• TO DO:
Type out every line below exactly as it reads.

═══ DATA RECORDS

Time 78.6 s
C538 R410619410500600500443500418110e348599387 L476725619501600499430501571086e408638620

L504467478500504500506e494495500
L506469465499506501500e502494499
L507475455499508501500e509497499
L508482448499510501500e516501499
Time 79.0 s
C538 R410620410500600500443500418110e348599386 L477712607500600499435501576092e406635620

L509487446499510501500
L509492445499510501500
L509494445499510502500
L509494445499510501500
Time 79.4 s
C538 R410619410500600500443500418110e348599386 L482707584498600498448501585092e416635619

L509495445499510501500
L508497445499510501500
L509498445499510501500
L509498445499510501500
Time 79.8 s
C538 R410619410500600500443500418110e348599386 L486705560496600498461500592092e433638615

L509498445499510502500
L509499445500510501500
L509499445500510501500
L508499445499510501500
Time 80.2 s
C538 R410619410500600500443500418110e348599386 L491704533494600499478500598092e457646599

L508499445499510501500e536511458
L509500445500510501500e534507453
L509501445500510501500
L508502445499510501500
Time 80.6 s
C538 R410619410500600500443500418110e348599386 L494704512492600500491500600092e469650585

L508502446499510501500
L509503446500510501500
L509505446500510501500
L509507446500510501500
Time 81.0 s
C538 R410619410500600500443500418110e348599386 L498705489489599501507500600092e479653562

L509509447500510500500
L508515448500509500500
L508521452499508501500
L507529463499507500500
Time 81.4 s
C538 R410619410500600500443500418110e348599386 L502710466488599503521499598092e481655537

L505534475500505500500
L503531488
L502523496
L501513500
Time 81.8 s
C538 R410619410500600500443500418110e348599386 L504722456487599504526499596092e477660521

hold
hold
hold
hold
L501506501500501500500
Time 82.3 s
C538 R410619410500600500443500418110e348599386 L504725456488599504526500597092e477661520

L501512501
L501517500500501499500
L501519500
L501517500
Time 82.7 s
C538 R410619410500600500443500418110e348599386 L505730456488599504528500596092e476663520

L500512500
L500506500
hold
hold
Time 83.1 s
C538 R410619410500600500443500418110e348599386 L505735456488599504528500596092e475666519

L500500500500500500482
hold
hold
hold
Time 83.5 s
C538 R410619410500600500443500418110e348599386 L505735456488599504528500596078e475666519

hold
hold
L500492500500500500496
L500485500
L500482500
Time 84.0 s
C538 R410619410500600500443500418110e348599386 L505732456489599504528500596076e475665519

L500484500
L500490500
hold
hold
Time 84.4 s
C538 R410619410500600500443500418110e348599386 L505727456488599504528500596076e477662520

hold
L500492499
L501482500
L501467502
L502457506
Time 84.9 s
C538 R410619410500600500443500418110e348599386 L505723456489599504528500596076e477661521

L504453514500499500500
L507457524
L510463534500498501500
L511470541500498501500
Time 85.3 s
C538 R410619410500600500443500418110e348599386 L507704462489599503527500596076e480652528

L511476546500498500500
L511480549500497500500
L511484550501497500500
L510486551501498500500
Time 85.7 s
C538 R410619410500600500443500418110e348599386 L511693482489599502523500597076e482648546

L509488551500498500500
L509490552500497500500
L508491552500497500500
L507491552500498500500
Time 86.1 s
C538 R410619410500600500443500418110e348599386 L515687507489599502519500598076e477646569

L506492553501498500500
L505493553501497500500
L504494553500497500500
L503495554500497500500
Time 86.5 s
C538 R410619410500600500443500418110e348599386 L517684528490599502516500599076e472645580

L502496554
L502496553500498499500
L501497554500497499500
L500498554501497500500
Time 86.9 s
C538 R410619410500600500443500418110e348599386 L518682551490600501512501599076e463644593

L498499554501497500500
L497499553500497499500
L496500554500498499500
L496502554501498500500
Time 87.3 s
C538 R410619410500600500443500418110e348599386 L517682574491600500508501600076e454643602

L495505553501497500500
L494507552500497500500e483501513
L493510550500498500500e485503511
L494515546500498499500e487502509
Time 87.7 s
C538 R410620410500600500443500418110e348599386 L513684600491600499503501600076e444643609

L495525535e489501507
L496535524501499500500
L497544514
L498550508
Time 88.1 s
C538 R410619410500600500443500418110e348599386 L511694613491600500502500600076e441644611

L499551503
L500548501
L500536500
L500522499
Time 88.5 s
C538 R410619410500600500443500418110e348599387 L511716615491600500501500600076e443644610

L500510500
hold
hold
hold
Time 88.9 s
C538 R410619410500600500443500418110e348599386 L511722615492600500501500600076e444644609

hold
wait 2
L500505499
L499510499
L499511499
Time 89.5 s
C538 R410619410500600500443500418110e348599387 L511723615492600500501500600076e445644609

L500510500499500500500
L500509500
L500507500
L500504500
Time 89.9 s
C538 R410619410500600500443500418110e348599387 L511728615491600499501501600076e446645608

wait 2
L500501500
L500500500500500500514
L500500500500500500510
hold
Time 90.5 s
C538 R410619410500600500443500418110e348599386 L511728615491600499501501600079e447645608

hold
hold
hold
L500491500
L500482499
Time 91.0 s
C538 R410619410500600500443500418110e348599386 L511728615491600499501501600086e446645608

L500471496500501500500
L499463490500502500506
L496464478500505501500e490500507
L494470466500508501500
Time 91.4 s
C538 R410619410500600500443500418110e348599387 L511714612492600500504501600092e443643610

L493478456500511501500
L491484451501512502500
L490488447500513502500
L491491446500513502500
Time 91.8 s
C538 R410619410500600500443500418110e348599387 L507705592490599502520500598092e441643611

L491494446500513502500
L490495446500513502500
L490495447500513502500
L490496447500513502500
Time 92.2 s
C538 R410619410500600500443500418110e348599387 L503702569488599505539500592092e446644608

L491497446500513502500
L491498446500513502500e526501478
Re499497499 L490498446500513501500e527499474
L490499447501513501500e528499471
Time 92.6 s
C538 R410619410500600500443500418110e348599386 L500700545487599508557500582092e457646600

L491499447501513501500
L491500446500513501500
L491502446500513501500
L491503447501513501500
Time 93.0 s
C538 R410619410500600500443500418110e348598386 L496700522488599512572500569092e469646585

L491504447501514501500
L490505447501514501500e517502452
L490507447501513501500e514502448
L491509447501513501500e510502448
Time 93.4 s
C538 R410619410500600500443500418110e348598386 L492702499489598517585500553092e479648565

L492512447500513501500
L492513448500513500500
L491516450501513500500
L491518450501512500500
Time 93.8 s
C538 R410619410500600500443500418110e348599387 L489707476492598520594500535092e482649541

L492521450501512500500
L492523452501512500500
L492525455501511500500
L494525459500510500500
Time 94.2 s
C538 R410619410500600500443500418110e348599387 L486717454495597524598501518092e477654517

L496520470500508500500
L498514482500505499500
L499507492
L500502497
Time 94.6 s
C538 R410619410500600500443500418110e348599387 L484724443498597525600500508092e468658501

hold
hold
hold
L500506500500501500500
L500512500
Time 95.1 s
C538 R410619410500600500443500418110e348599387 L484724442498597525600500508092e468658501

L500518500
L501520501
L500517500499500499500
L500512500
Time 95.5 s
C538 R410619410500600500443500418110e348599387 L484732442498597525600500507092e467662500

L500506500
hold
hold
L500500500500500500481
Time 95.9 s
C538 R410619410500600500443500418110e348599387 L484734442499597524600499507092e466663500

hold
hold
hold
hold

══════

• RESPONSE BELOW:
Time 78.6 s
C538 R410619410500600500443500418110e348599387 L476725619501600499430501571086e408638620

L504467478500504500506e494495500
L506469465499506501500e502494499
L507475455499508501500e509497499
L508482448499510501500e516501499
Time 79.0 s
C538 R410620410500600500443500418110e348599386 L477712607500600499435501576092e406635620

L509487446499510501500
L509492445499510501500
L509494445499510502500
L509494445499510501500
Time 79.4 s
C538 R410619410500600500443500418110e348599386 L482707584498600498448501585092e416635619

L509495445499510501500
L508497445499510501500
L509498445499510501500
L509498445499510501500
Time 79.8 s
C538 R410619410500600500443500418110e348599386 L486705560496600498461500592092e433638615

L509498445499510502500
L509499445500510501500
L509499445500510501500
L508499445499510501500
Time 80.2 s
C538 R410619410500600500443500418110e348599386 L491704533494600499478500598092e457646599

L508499445499510501500e536511458
L509500445500510501500e534507453
L509501445500510501500
L508502445499510501500
Time 80.6 s
C538 R410619410500600500443500418110e348599386 L494704512492600500491500600092e469650585

L508502446499510501500
L509503446500510501500
L509505446500510501500
L509507446500510501500
Time 81.0 s
C538 R410619410500600500443500418110e348599386 L498705489489599501507500600092e479653562

L509509447500510500500
L508515448500509500500
L508521452499508501500
L507529463499507500500
Time 81.4 s
C538 R410619410500600500443500418110e348599386 L502710466488599503521499598092e481655537

L505534475500505500500
L503531488
L502523496
L501513500
Time 81.8 s
C538 R410619410500600500443500418110e348599386 L504722456487599504526499596092e477660521

hold
hold
hold
hold
L501506501500501500500
Time 82.3 s
C538 R410619410500600500443500418110e348599386 L504725456488599504526500597092e477661520

L501512501
L501517500500501499500
L501519500
L501517500
Time 82.7 s
C538 R410619410500600500443500418110e348599386 L505730456488599504528500596092e476663520

L500512500
L500506500
hold
hold
Time 83.1 s
C538 R410619410500600500443500418110e348599386 L505735456488599504528500596092e475666519

L500500500500500500482
hold
hold
hold
Time 83.5 s
C538 R410619410500600500443500418110e348599386 L505735456488599504528500596078e475666519

hold
hold
L500492500500500500496
L500485500
L500482500
Time 84.0 s
C538 R410619410500600500443500418110e348599386 L505732456489599504528500596076e475665519

L500484500
L500490500
hold
hold
Time 84.4 s
C538 R410619410500600500443500418110e348599386 L505727456488599504528500596076e477662520

hold
L500492499
L501482500
L501467502
L502457506
Time 84.9 s
C538 R410619410500600500443500418110e348599386 L505723456489599504528500596076e477661521

L504453514500499500500
L507457524
L510463534500498501500
L511470541500498501500
Time 85.3 s
C538 R410619410500600500443500418110e348599386 L507704462489599503527500596076e480652528

L511476546500498500500
L511480549500497500500
L511484550501497500500
L510486551501498500500
Time 85.7 s
C538 R410619410500600500443500418110e348599386 L511693482489599502523500597076e482648546

L509488551500498500500
L509490552500497500500
L508491552500497500500
L507491552500498500500
Time 86.1 s
C538 R410619410500600500443500418110e348599386 L515687507489599502519500598076e477646569

L506492553501498500500
L505493553501497500500
L504494553500497500500
L503495554500497500500
Time 86.5 s
C538 R410619410500600500443500418110e348599386 L517684528490599502516500599076e472645580

L502496554
L502496553500498499500
L501497554500497499500
L500498554501497500500
Time 86.9 s
C538 R410619410500600500443500418110e348599386 L518682551490600501512501599076e463644593

L498499554501497500500
L497499553500497499500
L496500554500498499500
L496502554501498500500
Time 87.3 s
C538 R410619410500600500443500418110e348599386 L517682574491600500508501600076e454643602

L495505553501497500500
L494507552500497500500e483501513
L493510550500498500500e485503511
L494515546500498499500e487502509
Time 87.7 s
C538 R410620410500600500443500418110e348599386 L513684600491600499503501600076e444643609

L495525535e489501507
L496535524501499500500
L497544514
L498550508
Time 88.1 s
C538 R410619410500600500443500418110e348599386 L511694613491600500502500600076e441644611

L499551503
L500548501
L500536500
L500522499
Time 88.5 s
C538 R410619410500600500443500418110e348599387 L511716615491600500501500600076e443644610

L500510500
hold
hold
hold
Time 88.9 s
C538 R410619410500600500443500418110e348599386 L511722615492600500501500600076e444644609

hold
wait 2
L500505499
L499510499
L499511499
Time 89.5 s
C538 R410619410500600500443500418110e348599387 L511723615492600500501500600076e445644609

L500510500499500500500
L500509500
L500507500
L500504500
Time 89.9 s
C538 R410619410500600500443500418110e348599387 L511728615491600499501501600076e446645608

wait 2
L500501500
L500500500500500500514
L500500500500500500510
hold
Time 90.5 s
C538 R410619410500600500443500418110e348599386 L511728615491600499501501600079e447645608

hold
hold
hold
L500491500
L500482499
Time 91.0 s
C538 R410619410500600500443500418110e348599386 L511728615491600499501501600086e446645608

L500471496500501500500
L499463490500502500506
L496464478500505501500e490500507
L494470466500508501500
Time 91.4 s
C538 R410619410500600500443500418110e348599387 L511714612492600500504501600092e443643610

L493478456500511501500
L491484451501512502500
L490488447500513502500
L491491446500513502500
Time 91.8 s
C538 R410619410500600500443500418110e348599387 L507705592490599502520500598092e441643611

L491494446500513502500
L490495446500513502500
L490495447500513502500
L490496447500513502500
Time 92.2 s
C538 R410619410500600500443500418110e348599387 L503702569488599505539500592092e446644608

L491497446500513502500
L491498446500513502500e526501478
Re499497499 L490498446500513501500e527499474
L490499447501513501500e528499471
Time 92.6 s
C538 R410619410500600500443500418110e348599386 L500700545487599508557500582092e457646600

L491499447501513501500
L491500446500513501500
L491502446500513501500
L491503447501513501500
Time 93.0 s
C538 R410619410500600500443500418110e348598386 L496700522488599512572500569092e469646585

L491504447501514501500
L490505447501514501500e517502452
L490507447501513501500e514502448
L491509447501513501500e510502448
Time 93.4 s
C538 R410619410500600500443500418110e348598386 L492702499489598517585500553092e479648565

L492512447500513501500
L492513448500513500500
L491516450501513500500
L491518450501512500500
Time 93.8 s
C538 R410619410500600500443500418110e348599387 L489707476492598520594500535092e482649541

L492521450501512500500
L492523452501512500500
L492525455501511500500
L494525459500510500500
Time 94.2 s
C538 R410619410500600500443500418110e348599387 L486717454495597524598501518092e477654517

L496520470500508500500
L498514482500505499500
L499507492
L500502497
Time 94.6 s
C538 R410619410500600500443500418110e348599387 L484724443498597525600500508092e468658501

hold
hold
hold
L500506500500501500500
L500512500
Time 95.1 s
C538 R410619410500600500443500418110e348599387 L484724442498597525600500508092e468658501

L500518500
L501520501
L500517500499500499500
L500512500
Time 95.5 s
C538 R410619410500600500443500418110e348599387 L484732442498597525600500507092e467662500

L500506500
hold
hold
L500500500500500500481
Time 95.9 s
C538 R410619410500600500443500418110e348599387 L484734442499597524600499507092e466663500

hold
hold
hold
hold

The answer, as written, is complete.